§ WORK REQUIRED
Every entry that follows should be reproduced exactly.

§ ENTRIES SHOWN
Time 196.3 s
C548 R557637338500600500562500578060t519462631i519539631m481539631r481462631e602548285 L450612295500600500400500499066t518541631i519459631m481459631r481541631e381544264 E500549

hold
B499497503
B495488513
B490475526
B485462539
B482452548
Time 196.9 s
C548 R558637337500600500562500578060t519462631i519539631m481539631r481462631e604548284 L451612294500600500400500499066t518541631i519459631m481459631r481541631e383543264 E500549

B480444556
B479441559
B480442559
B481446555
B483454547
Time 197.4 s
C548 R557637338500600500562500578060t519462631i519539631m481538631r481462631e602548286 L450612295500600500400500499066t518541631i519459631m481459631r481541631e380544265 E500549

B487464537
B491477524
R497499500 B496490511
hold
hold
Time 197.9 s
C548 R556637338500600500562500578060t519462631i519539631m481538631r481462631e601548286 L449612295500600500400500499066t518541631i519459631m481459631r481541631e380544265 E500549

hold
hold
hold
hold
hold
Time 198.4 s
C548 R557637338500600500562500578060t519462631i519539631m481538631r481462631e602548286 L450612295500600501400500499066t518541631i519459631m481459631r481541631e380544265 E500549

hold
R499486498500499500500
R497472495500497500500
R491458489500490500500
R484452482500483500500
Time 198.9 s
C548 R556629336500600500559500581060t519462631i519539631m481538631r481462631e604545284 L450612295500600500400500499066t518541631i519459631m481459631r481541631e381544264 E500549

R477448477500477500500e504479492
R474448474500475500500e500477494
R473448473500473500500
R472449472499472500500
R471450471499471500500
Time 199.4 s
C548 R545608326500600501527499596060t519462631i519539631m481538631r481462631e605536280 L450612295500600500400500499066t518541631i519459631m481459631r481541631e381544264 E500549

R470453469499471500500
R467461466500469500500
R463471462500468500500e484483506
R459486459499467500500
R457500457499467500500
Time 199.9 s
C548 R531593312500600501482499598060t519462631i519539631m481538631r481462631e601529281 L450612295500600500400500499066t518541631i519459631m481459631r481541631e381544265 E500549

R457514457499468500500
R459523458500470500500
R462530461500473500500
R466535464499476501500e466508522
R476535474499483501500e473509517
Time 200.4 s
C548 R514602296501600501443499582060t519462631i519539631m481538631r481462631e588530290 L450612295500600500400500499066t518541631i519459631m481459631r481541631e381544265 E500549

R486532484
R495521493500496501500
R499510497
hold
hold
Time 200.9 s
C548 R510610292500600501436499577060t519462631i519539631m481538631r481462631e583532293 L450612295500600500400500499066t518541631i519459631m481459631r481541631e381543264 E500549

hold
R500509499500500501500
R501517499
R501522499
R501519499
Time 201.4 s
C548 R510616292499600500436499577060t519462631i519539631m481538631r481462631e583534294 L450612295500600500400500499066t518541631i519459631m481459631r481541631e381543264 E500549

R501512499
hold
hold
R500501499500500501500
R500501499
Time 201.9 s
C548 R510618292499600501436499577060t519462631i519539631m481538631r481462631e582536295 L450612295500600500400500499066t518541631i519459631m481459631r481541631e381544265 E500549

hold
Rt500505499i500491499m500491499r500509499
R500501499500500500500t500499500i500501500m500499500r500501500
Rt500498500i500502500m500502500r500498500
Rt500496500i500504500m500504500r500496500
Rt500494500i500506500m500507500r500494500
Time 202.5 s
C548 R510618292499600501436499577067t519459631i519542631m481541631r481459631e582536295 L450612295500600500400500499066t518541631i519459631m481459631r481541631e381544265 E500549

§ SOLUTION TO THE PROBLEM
Time 196.3 s
C548 R557637338500600500562500578060t519462631i519539631m481539631r481462631e602548285 L450612295500600500400500499066t518541631i519459631m481459631r481541631e381544264 E500549

hold
B499497503
B495488513
B490475526
B485462539
B482452548
Time 196.9 s
C548 R558637337500600500562500578060t519462631i519539631m481539631r481462631e604548284 L451612294500600500400500499066t518541631i519459631m481459631r481541631e383543264 E500549

B480444556
B479441559
B480442559
B481446555
B483454547
Time 197.4 s
C548 R557637338500600500562500578060t519462631i519539631m481538631r481462631e602548286 L450612295500600500400500499066t518541631i519459631m481459631r481541631e380544265 E500549

B487464537
B491477524
R497499500 B496490511
hold
hold
Time 197.9 s
C548 R556637338500600500562500578060t519462631i519539631m481538631r481462631e601548286 L449612295500600500400500499066t518541631i519459631m481459631r481541631e380544265 E500549

hold
hold
hold
hold
hold
Time 198.4 s
C548 R557637338500600500562500578060t519462631i519539631m481538631r481462631e602548286 L450612295500600501400500499066t518541631i519459631m481459631r481541631e380544265 E500549

hold
R499486498500499500500
R497472495500497500500
R491458489500490500500
R484452482500483500500
Time 198.9 s
C548 R556629336500600500559500581060t519462631i519539631m481538631r481462631e604545284 L450612295500600500400500499066t518541631i519459631m481459631r481541631e381544264 E500549

R477448477500477500500e504479492
R474448474500475500500e500477494
R473448473500473500500
R472449472499472500500
R471450471499471500500
Time 199.4 s
C548 R545608326500600501527499596060t519462631i519539631m481538631r481462631e605536280 L450612295500600500400500499066t518541631i519459631m481459631r481541631e381544264 E500549

R470453469499471500500
R467461466500469500500
R463471462500468500500e484483506
R459486459499467500500
R457500457499467500500
Time 199.9 s
C548 R531593312500600501482499598060t519462631i519539631m481538631r481462631e601529281 L450612295500600500400500499066t518541631i519459631m481459631r481541631e381544265 E500549

R457514457499468500500
R459523458500470500500
R462530461500473500500
R466535464499476501500e466508522
R476535474499483501500e473509517
Time 200.4 s
C548 R514602296501600501443499582060t519462631i519539631m481538631r481462631e588530290 L450612295500600500400500499066t518541631i519459631m481459631r481541631e381544265 E500549

R486532484
R495521493500496501500
R499510497
hold
hold
Time 200.9 s
C548 R510610292500600501436499577060t519462631i519539631m481538631r481462631e583532293 L450612295500600500400500499066t518541631i519459631m481459631r481541631e381543264 E500549

hold
R500509499500500501500
R501517499
R501522499
R501519499
Time 201.4 s
C548 R510616292499600500436499577060t519462631i519539631m481538631r481462631e583534294 L450612295500600500400500499066t518541631i519459631m481459631r481541631e381543264 E500549

R501512499
hold
hold
R500501499500500501500
R500501499
Time 201.9 s
C548 R510618292499600501436499577060t519462631i519539631m481538631r481462631e582536295 L450612295500600500400500499066t518541631i519459631m481459631r481541631e381544265 E500549

hold
Rt500505499i500491499m500491499r500509499
R500501499500500500500t500499500i500501500m500499500r500501500
Rt500498500i500502500m500502500r500498500
Rt500496500i500504500m500504500r500496500
Rt500494500i500506500m500507500r500494500
Time 202.5 s
C548 R510618292499600501436499577067t519459631i519542631m481541631r481459631e582536295 L450612295500600500400500499066t518541631i519459631m481459631r481541631e381544265 E500549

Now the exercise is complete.